Do You Really Need to Make Time for Mindfulness?

This article originally appeared in the HuffingtonPost.com.

In November, a studio opened in Lower Manhattan that is devoted to just one thing: mindfulness. It's called MNDFL, and it has been called the "SoulCycle for meditating". You drop in, spend 30 minutes in mindfulness meditation, and you leave.

 

It sounds like a pretty good idea. If you want to make meditation a regular part of your life, it makes sense to set aside a time and a place for the habit. But it also is a great example of the point psychology writer Oliver Burkeman makes in his latest column for The Guardian: Taken as a whole, the recent proliferation of mindfulness apps and books and coloring books seems to imply that mindfulness is something that requires a specially designated time and place. It's one more thing that's really good for you -- because the scientific evidence does indeed show a strong association between mindfulness and improved mental and physical health -- and that you now, annoyingly, must add to your day. Kind of like apple-cider vinegar.

But mindfulness is most likely something you are already doing, whether you are aware of it or not. "Scratch the surface and you'll find that almost everyone pursues some activity demanding absolute presence of mind: if not mountain climbing or sailing or bike racing (where a lapse of attention might mean death), then photography or singing or recreational cookery (where a lapse of attention means you'll screw things up)," Burkeman writes.
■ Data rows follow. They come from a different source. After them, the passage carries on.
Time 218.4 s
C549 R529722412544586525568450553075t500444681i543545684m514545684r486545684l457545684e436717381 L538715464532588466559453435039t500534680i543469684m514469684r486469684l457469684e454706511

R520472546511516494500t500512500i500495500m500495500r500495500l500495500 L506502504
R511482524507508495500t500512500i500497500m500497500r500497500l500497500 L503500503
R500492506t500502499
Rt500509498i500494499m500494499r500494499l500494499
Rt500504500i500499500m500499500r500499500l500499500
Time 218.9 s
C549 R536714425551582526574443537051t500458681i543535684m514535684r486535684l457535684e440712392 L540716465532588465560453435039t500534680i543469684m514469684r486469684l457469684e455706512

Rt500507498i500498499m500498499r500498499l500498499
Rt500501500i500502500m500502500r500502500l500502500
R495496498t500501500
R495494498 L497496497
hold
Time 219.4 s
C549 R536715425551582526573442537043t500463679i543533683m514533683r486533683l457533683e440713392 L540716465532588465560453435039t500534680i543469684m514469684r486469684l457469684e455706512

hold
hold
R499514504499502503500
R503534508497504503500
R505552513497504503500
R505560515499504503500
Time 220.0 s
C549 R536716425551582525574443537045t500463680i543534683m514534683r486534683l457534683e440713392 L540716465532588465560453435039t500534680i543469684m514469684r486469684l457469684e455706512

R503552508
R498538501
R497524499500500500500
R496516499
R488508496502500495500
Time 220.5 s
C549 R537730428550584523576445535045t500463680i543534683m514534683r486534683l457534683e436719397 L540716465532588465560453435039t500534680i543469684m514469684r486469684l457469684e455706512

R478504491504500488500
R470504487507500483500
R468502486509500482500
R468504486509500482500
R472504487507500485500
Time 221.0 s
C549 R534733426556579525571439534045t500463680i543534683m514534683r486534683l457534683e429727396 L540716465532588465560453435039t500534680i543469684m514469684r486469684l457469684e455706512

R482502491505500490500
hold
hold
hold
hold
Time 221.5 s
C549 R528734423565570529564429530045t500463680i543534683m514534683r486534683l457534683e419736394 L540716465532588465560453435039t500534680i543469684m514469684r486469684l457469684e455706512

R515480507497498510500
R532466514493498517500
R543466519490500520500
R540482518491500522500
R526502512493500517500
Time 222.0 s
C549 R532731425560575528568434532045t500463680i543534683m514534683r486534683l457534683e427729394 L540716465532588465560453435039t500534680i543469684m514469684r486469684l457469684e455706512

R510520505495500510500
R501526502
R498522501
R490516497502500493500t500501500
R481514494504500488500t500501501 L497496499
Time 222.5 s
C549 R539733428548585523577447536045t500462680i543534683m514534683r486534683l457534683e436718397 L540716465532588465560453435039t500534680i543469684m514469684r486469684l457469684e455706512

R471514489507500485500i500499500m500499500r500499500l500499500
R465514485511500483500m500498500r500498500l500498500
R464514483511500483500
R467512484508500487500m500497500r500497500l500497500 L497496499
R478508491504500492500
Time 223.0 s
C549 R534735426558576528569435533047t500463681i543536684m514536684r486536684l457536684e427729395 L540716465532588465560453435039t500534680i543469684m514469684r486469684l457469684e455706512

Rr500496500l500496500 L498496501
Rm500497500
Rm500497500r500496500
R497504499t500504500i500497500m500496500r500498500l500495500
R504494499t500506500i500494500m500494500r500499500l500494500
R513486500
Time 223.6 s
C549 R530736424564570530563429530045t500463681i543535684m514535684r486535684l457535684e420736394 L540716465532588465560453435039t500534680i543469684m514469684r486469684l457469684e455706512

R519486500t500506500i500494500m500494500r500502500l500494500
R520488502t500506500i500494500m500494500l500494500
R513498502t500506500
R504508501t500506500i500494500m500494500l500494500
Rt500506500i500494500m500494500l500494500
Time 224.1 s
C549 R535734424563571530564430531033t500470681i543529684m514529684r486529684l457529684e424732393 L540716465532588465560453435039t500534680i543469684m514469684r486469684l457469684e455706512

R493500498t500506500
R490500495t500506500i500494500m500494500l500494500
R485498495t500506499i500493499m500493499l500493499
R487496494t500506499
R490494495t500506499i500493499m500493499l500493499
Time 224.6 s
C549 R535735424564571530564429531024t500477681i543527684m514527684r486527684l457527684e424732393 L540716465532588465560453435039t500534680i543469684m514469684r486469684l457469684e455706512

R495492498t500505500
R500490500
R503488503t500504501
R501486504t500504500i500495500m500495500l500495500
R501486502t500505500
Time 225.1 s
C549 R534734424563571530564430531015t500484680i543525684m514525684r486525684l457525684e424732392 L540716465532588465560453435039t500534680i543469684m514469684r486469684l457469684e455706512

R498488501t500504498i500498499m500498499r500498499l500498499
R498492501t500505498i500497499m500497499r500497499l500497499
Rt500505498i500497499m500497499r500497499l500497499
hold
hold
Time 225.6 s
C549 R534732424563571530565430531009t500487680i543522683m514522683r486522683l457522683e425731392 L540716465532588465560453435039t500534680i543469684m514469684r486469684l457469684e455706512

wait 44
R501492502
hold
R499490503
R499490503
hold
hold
Thinking about it this way, it seems my secretly mindful activities are washing the dishes and indoor rock-climbing, neither of which I do as often as I should. But if I really want to integrate more mindfulness into my life, I can do it pretty much whenever and wherever, simply "by focusing on the physical sensations in your hands, or any other body part," Burkeman writes, something that is easy enough to do "while riding the bus or shopping for dinner." Mindfulness and meditation and mindfulness meditation are great for your well-being, and you definitely should do them -- and, happily, you probably already are.